Только потому и лишают, что вельможно разлегся в это же время в городе по соседству точно такой же, в сущности, человек, который, впрочем, тем-то от нее и был отличен, что жизнь прожил иначе: черной работы всю жизнь бежал, на каждом шагу лгал, чужие почести, чужие деньги, чужой труд крал, верил не в бога, а во всесилие человеческой слабости и подлости;
человек, который на пути к власти был много раз унижаем и по одному по этому, дорвавшись до власти, сам упоенно унижал людей, унижал страну — хотя бы одним только фактом своего непоколебимого присутствия наверху;
человек, который был посмешищем всей страны и мира, однако лгавший сам и заставлявший лгать о себе других;
человек, как родных, пригревавший нечистых на руку;
человек, чью кончину в многомиллионной стране, быть может, только десяток тысяч встретили с искренним горем, а большинство — с облегчением избавления…
«Разве есть в этом справедливость? — думал Чашкин. — Или я, просидев полвека в углу, ничего уже не могу понимать? Где добро? Где недобро? Где правда? Где ложь?»
«Какая такая злобная болезнь поразила за время моего отсутствия эту всегда добродушную, милосердную страну?!» — удивлялся Чашкин, а потом вдруг, с интонацией «И поделом тебе!» задал вдруг злой и неожиданный вопрос: «А почему же тебя, парень, нигде не было, когда это происходило?!»
Дорога заметно круто стала уходить влево, и тускло-золотые огонечки, к которым он с такой надеждой вот уже который час шел, тоже стали послушно уплывать, но в другую сторону, вправо.

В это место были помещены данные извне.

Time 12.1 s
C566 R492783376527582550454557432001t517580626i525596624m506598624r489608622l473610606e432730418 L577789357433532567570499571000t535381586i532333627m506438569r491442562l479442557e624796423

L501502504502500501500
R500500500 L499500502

Идти, потеряв пусть далекую, пусть недостижимую, но цель, сразу же стало тоскливо и тошно.
Все же, с мукой поколебавшись, он выбрал дорогу. По накатанности колеи нетрудно было определить, что машины здесь не редкость. Дорога почти наверняка должна была привести к большому жилью.
Однако он шел еще и час, и два, прежде чем с высокого холма открылись ему в светло помутившемся мраке темные спящие дома, выстроенные в несколько порядков, и с десяток фонарей, горящих чахлым накалом вдоль главной улицы.
И тут он — разом — понял вдруг, насколько устал. Усталость аж заголосила в нем. Чувствуя, как помрачается в глазах. Чашкин еле-еле успел доковылять до обломка какой-то бетонной опоры, валявшейся на обочине, и как под колени подкошенный рухнул!